Que toute chose, combinaison éphémère d'atomes soit finie dans le temps et l'espace, que les mondes mêmes ne soient que corps éphémères soumis à la loi générale de combinaison-destruction, que la vie aille à la mort, que partout la mesure impose sa limite, que la raison trouve en toute chose les mêmes lois et les mêmes limites, il n'en reste pas moins que le Tout est illimité, les atomes illimités en nombre, le vide illimité, que toute existence limitée se profile sur fond d'illimité, que tout corps, limité et mortel, est une excroissance périsssable du Tout impérissable. Car si le Tout avait une origine, qu'est ce qui aurait précédé cette origine, origine de l'origine, et cela dans l'infinité des temps? Et si le Tout pouvait disparaître un jour, pourquoi n'a - t- il pas disparu déjà, entraîné dans la destrucion illimitée? La physique grecque affirme l'éternité du Tout, la pense comme allant de soi, et distingue soigneusement le plan empirique où les choses se font et se défont, et le plan de l'immanence absolue, l'Apeiron, fondement a-chronique, sur quoi ils font relief. Mais ce n'est là encore qu'une manière de dire : l'Apeiron est dans les choses mêmes, l'éternité est dans les choses, les traverse pourrait-on dire, puisque jamais chose ne naît, ne se déploie et ne ne se décompose ailleurs que dans la nature elle-même, l'éternelle. C'est ainsi que pour Epicure, si les choses sont mortelles, les atomes qui les constituent sont bel et bien éternels, "principes, semences, éléments insécables, corps premiers", corps-source des innombrables combinaisons corporelles. En toute rigueur l'éternité pénètre la précarité temporelle, présente une sorte de dénégation indépassable de la loi universelle de mortalité. Je meurs mais mes constituants ne meurent pas. Je suis cet étrange mélange de mortalité et d'éternité qui ne permet en rien d'espérer une survie personnelle, mais assure à mon corps une recorporisation indéfinie. Ce n'est en rien une consolation au mal de vivre, c'est une loi de la physique, mieux encore une vérité métaphysique.
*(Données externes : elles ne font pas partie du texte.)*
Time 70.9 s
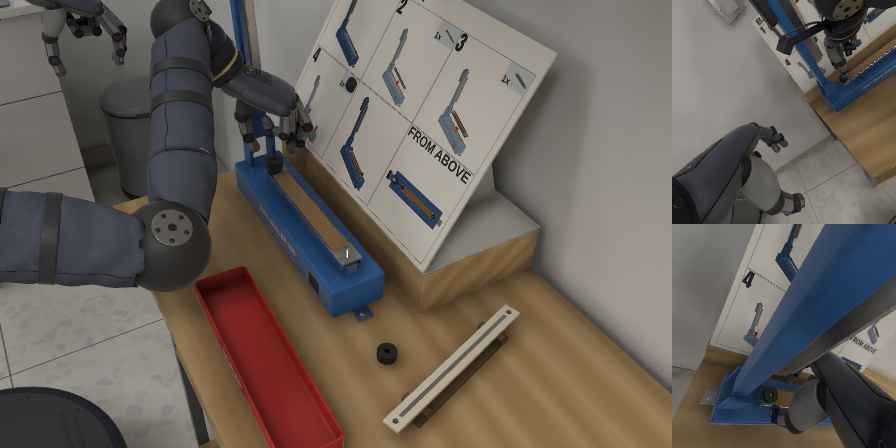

Peut-on raisonnablement parler d'une mystique épicurienne? Hors religion, en tout cas, hors espérance de salut, hors réincarnation ou délivrance. Mystique païenne si l'on veut, contemplation silencieuse du Tout silencieux où se font et se défont les mondes, vision de l'éternité dans l'impermanence elle-même, de l'illimité dans les limites elles-mêmes, de l'Aïon dans le jeu de Chronos, de l'immensité dans la mesure, de l'infini dans la fin. Cette intuition sublime excède toute raison, tout en la laissant être, si juste à son propre niveau, si précieuse. Et nous ne nous perdrons pas dans l'illimité : toujours nous saurons ce qui peut être, ce qui est, ce qui ne peut pas être. Il est juste de se méfier des extases et des extatiques. Ceux là confondent le réel et l'illusoire. Mais pour une pensée saine, et bien faite, la raison ne sera jamais qu'un outil de mesure. Au delà commence la contemplation.

Je rêve d'une mystique très froide, et sobre, sans émoi particulier, sans effroi ni extase, tranquille et sereine, le corps au repos, l'esprit au repos, sobre sentiment de participation universelle, coïncidence sans jugement, apperception calme des événements qui vont et viennent à la Surface plane du monde.